The partial and compile methods depend on a lookup function having been set which will throw an exception for missing values. Otherwise, whatever you feel like returning will be treated as a perfectly respectable value and passed on to later stages of evaluation, without recording any missing inputs.

Note that all of these methods require the input to be pre-tokenized. Railyard does not know anything about your lexical grammar.

Railyard also has a couple of auxiliary methods to tweak the behavior of the parser. Before or after registering operator definitions, you can also optionally

  • use parser.setImplicitOp(token: string) to tell Railyard to use a default infix operator for values in hiatus; i.e., calling parser.setImplicitOp('*'); will cause it to interpret the input ['a', '(', 'b', '+', '1', ')'] as equivalent to ['a', '*', '(', 'b', '+', '1', ')']; i.e., parser.interpret('a ( b + 1 )'.split(' ')) === parser.interpret('a * ( b + 1 )'.split(' ')). Setting a certain operator token as the implicit operator does not change its precedence! If you want, e.g., implicit multiplication and explicit multiplication to have different precedence, you must register different operators with the same implementation.
  • use parser.unaryFnAsPrefix(flag: boolean) to tell Railyard whether to permit calling unary functions as unary prefix operators without parentheses. The default is true. If set to false, examples like sin t will throw an error, requiring sin ( t ) instead.

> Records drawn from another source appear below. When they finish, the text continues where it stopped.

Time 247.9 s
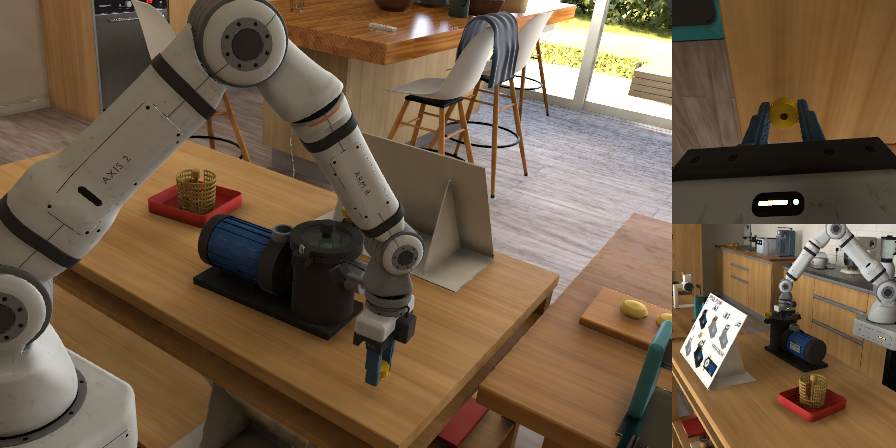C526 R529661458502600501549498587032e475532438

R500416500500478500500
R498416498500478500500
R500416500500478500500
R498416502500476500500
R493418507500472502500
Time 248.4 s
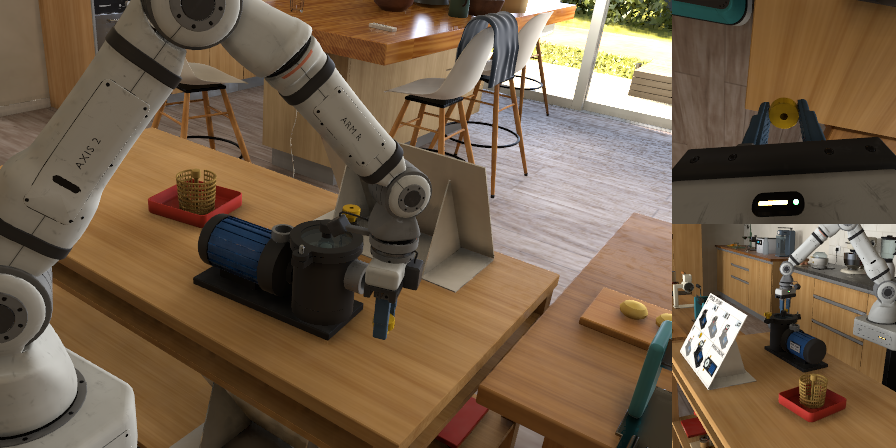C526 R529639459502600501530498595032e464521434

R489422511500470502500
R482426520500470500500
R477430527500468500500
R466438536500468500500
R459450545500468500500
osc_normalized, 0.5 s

Appendix: Intrinsic Implementations

The complete list of available Intrinsic functions is as follows:

{
  [ADD]: (a, b) => a + b,
  [SUB]: (a, b) => a - b,
  [MUL]: (a, b) => a * b,
  [DIV]: (a, b) => a / b,
  [REM]: (a, b) => a % b,
  [XOR]: (a, b) => a ^ b,
  [XNR]: (a, b) => ~(a ^ b),
  [AND]: (a, b) => a & b,
  [NND]: (a, b) => ~(a & b),
  [ORR]: (a, b) => a | b,
  [NOR]: (a, b) => ~(a | b),
  [NEG]: a => -a,
  [INV]: a => ~a,
  [NOT]: a => !a,
}